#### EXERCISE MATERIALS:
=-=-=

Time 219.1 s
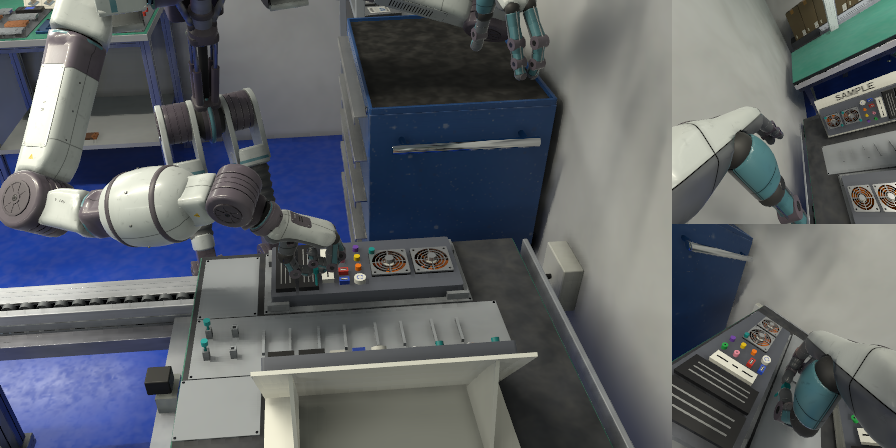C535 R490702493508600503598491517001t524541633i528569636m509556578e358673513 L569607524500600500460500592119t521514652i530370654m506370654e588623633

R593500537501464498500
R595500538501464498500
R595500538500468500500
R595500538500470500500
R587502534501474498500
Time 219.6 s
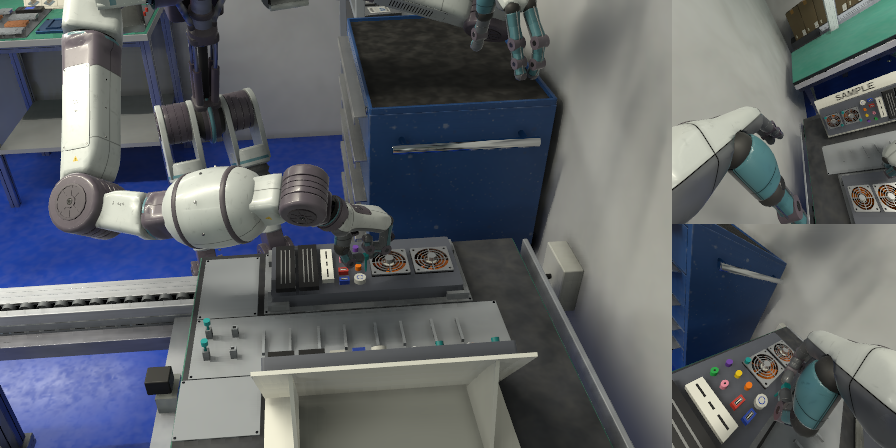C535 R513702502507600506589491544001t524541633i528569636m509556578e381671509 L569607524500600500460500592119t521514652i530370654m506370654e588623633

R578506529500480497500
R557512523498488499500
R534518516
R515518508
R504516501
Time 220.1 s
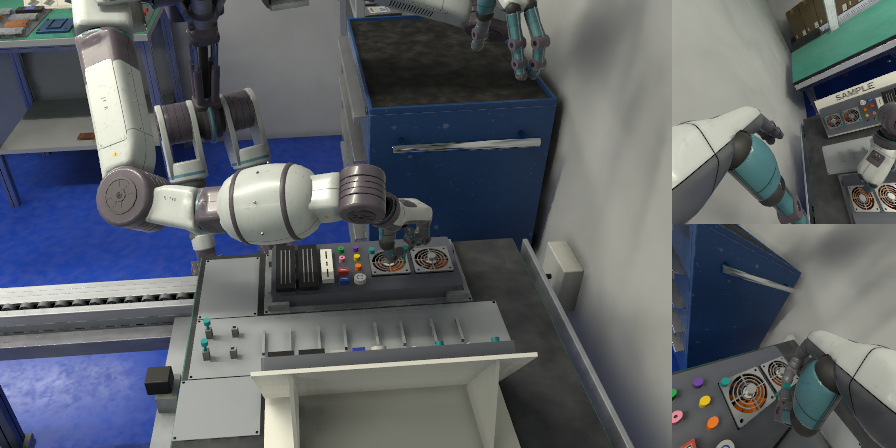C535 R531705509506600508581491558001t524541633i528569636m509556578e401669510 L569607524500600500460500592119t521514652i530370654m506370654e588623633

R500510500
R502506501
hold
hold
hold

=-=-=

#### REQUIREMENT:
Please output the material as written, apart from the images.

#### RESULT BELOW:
Time 219.1 s
C535 R490702493508600503598491517001t524541633i528569636m509556578e358673513 L569607524500600500460500592119t521514652i530370654m506370654e588623633

R593500537501464498500
R595500538501464498500
R595500538500468500500
R595500538500470500500
R587502534501474498500
Time 219.6 s
C535 R513702502507600506589491544001t524541633i528569636m509556578e381671509 L569607524500600500460500592119t521514652i530370654m506370654e588623633

R578506529500480497500
R557512523498488499500
R534518516
R515518508
R504516501
Time 220.1 s
C535 R531705509506600508581491558001t524541633i528569636m509556578e401669510 L569607524500600500460500592119t521514652i530370654m506370654e588623633

R500510500
R502506501
hold
hold
hold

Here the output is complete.